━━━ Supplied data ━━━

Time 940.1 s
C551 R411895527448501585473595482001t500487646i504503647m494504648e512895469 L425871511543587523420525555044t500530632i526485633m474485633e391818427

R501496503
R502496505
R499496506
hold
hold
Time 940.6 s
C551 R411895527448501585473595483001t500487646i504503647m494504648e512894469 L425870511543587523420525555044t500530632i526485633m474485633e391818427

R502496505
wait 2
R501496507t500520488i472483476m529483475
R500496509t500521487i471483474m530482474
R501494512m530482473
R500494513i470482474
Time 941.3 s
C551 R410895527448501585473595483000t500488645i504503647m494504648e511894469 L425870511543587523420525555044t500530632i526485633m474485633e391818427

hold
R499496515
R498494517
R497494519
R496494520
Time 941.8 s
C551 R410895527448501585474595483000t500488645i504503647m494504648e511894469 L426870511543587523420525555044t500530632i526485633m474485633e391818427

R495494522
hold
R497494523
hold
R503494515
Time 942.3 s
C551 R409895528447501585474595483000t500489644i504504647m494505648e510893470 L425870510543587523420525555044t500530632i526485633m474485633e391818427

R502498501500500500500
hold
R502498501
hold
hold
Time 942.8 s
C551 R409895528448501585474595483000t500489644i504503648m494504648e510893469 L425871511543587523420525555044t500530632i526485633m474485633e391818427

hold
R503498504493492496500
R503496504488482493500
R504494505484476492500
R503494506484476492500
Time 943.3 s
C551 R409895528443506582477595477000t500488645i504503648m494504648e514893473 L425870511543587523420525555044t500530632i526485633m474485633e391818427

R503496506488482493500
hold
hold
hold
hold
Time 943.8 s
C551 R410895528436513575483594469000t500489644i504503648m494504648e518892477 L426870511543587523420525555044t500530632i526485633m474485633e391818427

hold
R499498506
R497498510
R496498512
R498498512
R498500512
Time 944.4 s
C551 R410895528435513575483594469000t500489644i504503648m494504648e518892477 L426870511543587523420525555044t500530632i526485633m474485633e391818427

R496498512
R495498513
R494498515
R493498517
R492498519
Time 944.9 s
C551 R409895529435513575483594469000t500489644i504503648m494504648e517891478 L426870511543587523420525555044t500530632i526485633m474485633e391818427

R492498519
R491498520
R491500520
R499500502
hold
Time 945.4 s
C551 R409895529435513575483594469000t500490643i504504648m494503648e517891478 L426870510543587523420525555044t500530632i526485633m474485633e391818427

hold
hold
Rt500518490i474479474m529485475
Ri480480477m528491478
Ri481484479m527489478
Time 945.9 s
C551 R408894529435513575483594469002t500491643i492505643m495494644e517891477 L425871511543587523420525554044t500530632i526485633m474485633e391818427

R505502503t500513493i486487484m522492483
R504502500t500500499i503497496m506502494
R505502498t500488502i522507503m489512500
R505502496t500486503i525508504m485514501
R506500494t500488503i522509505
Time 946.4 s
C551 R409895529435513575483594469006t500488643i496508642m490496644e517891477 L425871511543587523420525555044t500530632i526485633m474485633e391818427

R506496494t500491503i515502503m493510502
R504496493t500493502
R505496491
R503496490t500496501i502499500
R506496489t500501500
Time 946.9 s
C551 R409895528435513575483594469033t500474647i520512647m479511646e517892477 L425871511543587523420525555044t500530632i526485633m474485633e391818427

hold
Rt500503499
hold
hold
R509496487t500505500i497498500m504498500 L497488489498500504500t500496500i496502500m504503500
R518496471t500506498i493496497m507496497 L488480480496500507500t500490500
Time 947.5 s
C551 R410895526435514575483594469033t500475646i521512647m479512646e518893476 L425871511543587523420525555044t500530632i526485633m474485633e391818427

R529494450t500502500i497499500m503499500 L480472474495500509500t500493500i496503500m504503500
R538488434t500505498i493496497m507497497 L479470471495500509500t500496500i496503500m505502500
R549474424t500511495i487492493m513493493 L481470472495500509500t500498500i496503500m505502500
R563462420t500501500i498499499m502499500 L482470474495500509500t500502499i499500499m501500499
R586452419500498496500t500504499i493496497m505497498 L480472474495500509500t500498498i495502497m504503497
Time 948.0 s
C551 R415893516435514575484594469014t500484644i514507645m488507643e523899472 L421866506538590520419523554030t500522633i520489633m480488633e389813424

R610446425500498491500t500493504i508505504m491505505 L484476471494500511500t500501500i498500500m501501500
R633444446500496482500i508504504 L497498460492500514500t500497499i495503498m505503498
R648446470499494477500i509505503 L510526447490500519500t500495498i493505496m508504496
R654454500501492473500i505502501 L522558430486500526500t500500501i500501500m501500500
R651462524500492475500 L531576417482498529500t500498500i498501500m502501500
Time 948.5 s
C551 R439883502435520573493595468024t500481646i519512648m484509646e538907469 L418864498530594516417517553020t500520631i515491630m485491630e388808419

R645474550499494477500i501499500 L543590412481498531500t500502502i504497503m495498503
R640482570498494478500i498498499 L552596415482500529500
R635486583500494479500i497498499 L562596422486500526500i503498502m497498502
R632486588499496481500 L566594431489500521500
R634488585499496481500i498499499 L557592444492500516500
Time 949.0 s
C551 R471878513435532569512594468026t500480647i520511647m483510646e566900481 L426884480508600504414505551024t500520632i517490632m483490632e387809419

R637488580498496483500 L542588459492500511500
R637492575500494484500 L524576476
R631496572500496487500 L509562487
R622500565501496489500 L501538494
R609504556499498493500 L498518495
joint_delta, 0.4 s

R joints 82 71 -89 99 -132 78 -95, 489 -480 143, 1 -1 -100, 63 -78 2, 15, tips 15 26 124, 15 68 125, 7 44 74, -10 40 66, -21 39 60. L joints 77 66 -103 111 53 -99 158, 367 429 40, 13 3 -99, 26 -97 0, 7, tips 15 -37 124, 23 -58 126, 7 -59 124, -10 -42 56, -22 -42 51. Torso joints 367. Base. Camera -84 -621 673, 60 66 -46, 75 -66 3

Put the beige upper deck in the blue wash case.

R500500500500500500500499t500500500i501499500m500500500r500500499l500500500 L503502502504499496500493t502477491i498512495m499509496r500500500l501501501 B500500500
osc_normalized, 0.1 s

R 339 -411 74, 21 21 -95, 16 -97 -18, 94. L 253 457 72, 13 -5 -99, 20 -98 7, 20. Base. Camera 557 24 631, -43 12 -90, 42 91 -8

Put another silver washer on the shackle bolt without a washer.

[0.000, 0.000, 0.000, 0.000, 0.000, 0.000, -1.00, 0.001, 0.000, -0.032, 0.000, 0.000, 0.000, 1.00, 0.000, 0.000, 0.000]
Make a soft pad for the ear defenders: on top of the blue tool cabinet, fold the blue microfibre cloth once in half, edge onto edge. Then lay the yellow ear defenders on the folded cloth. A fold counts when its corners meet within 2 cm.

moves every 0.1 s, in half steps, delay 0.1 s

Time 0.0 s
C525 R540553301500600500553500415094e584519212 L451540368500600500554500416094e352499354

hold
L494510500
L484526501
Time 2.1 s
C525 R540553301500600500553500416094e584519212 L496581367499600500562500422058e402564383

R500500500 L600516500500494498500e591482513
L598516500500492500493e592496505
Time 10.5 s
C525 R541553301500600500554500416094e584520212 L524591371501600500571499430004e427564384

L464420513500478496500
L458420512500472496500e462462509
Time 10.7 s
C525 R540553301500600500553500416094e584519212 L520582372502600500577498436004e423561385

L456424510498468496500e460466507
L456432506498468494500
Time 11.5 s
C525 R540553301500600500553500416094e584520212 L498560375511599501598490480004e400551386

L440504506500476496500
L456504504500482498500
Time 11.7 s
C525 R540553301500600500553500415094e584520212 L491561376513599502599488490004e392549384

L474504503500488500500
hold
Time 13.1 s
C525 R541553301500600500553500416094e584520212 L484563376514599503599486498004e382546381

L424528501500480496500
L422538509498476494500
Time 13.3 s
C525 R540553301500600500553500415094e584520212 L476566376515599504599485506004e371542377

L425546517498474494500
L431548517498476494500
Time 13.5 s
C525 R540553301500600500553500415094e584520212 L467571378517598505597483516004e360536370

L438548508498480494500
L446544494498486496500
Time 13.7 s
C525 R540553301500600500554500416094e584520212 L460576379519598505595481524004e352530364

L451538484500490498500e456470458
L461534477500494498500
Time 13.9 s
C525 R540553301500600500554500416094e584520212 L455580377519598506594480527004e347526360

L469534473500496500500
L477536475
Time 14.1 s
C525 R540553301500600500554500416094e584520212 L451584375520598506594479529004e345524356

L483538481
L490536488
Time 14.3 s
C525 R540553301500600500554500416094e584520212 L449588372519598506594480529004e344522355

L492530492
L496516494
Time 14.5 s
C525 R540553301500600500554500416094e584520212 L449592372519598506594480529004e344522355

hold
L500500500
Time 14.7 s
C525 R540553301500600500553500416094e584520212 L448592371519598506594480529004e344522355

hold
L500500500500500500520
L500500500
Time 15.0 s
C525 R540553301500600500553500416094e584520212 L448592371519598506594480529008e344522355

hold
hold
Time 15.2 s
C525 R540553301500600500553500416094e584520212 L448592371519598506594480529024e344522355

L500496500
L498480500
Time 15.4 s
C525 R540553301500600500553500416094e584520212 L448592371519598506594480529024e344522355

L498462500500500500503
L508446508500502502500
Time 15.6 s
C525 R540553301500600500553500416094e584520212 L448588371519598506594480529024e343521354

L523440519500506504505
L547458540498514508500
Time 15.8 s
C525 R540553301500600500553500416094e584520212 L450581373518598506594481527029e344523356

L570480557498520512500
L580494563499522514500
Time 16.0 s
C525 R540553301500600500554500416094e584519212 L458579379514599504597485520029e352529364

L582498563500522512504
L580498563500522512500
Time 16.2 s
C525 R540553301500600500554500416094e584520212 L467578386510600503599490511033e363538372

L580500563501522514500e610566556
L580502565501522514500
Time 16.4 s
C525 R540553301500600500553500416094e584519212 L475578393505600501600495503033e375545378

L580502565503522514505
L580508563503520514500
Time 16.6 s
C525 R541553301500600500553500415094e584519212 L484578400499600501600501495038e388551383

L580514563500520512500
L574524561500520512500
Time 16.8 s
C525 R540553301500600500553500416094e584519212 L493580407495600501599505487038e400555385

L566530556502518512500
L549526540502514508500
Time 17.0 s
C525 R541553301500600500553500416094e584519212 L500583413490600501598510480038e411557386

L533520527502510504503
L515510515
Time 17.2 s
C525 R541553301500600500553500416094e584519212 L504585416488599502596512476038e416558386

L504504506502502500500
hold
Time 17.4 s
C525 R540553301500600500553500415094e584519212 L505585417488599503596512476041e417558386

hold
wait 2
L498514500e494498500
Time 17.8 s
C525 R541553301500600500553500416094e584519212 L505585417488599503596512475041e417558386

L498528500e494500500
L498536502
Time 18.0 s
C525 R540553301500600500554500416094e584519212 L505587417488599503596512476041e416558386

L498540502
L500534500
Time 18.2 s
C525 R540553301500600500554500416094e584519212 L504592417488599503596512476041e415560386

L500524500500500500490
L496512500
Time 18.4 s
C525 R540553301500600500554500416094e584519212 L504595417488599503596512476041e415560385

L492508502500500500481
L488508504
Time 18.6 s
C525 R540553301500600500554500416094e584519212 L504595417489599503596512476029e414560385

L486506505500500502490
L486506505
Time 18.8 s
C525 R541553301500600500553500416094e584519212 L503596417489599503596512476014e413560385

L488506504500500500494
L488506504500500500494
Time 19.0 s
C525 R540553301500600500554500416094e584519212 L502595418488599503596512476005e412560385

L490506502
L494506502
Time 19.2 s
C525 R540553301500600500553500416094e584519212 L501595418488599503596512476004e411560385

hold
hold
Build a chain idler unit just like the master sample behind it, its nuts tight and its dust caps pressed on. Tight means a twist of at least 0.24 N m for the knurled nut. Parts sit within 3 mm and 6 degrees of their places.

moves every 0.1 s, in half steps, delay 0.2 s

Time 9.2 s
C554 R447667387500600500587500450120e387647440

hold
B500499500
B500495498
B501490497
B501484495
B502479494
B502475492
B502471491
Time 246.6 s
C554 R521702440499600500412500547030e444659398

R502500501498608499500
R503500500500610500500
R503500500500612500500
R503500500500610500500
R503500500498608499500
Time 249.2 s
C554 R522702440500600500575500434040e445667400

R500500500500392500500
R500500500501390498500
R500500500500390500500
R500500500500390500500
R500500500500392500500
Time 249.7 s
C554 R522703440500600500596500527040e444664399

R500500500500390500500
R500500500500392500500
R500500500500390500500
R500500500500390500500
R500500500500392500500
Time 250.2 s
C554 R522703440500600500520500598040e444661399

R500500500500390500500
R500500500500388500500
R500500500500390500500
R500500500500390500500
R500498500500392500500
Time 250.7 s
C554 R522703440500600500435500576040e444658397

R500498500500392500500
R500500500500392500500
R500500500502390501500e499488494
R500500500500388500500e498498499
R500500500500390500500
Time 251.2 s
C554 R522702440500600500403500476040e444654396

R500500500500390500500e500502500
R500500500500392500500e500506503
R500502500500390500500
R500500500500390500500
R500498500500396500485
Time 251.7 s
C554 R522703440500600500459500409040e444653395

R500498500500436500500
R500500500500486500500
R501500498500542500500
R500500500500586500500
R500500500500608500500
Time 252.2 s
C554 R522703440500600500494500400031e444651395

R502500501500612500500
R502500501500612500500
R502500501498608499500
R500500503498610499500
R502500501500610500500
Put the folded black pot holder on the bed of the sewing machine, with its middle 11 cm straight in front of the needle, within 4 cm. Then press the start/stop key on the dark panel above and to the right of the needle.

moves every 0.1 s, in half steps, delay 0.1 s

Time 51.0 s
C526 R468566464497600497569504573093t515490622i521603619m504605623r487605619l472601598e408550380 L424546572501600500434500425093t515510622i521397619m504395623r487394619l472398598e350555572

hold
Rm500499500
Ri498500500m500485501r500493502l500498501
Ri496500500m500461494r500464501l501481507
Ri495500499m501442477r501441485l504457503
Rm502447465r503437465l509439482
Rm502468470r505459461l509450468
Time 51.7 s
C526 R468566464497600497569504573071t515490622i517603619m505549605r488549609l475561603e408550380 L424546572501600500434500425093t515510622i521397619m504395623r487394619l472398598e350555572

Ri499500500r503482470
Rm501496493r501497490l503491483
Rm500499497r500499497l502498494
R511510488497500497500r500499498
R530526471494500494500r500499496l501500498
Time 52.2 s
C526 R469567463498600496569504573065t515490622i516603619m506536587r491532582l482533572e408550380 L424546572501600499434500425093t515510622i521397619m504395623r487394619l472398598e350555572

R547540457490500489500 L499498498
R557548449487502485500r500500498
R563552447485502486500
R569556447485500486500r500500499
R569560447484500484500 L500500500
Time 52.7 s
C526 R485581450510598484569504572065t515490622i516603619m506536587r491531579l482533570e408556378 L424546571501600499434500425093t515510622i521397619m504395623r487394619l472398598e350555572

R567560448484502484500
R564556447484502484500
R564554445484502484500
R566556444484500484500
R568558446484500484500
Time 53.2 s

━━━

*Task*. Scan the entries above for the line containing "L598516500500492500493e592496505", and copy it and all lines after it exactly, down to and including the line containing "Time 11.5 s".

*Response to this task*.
L598516500500492500493e592496505
Time 10.5 s
C525 R541553301500600500554500416094e584520212 L524591371501600500571499430004e427564384

L464420513500478496500
L458420512500472496500e462462509
Time 10.7 s
C525 R540553301500600500553500416094e584519212 L520582372502600500577498436004e423561385

L456424510498468496500e460466507
L456432506498468494500
Time 11.5 s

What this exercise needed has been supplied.